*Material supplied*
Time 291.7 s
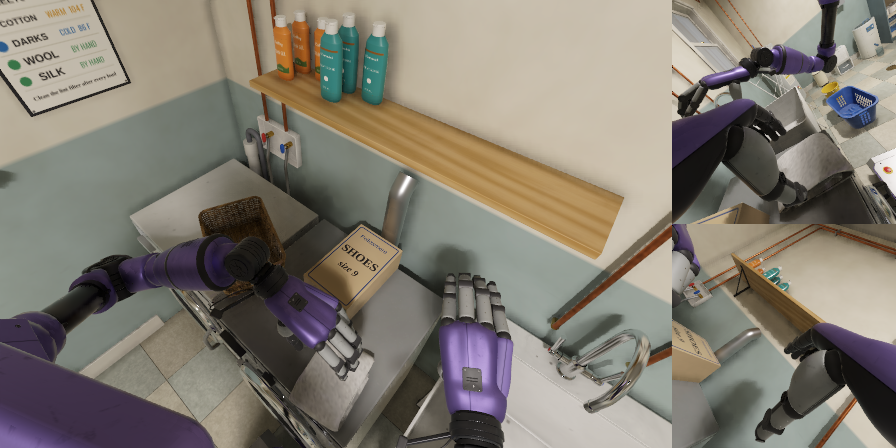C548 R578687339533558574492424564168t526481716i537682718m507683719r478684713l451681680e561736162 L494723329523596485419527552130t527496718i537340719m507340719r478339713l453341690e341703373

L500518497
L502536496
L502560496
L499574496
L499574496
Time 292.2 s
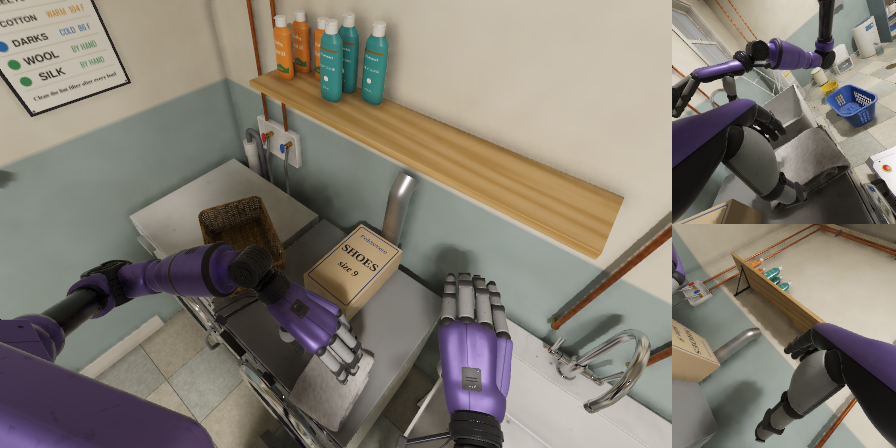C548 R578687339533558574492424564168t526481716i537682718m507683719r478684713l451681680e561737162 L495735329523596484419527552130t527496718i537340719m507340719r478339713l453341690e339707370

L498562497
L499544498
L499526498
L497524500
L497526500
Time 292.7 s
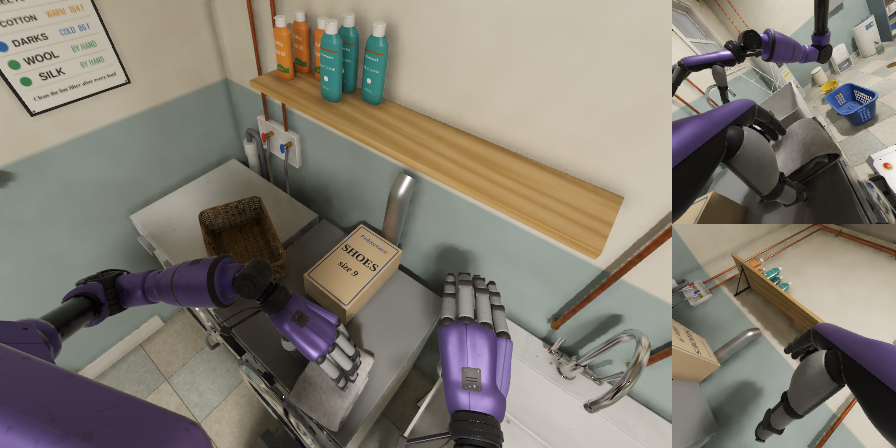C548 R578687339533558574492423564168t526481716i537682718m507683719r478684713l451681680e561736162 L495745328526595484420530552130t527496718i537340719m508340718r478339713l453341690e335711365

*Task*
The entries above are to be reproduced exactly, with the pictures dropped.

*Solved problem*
Time 291.7 s
C548 R578687339533558574492424564168t526481716i537682718m507683719r478684713l451681680e561736162 L494723329523596485419527552130t527496718i537340719m507340719r478339713l453341690e341703373

L500518497
L502536496
L502560496
L499574496
L499574496
Time 292.2 s
C548 R578687339533558574492424564168t526481716i537682718m507683719r478684713l451681680e561737162 L495735329523596484419527552130t527496718i537340719m507340719r478339713l453341690e339707370

L498562497
L499544498
L499526498
L497524500
L497526500
Time 292.7 s
C548 R578687339533558574492423564168t526481716i537682718m507683719r478684713l451681680e561736162 L495745328526595484420530552130t527496718i537340719m508340718r478339713l453341690e335711365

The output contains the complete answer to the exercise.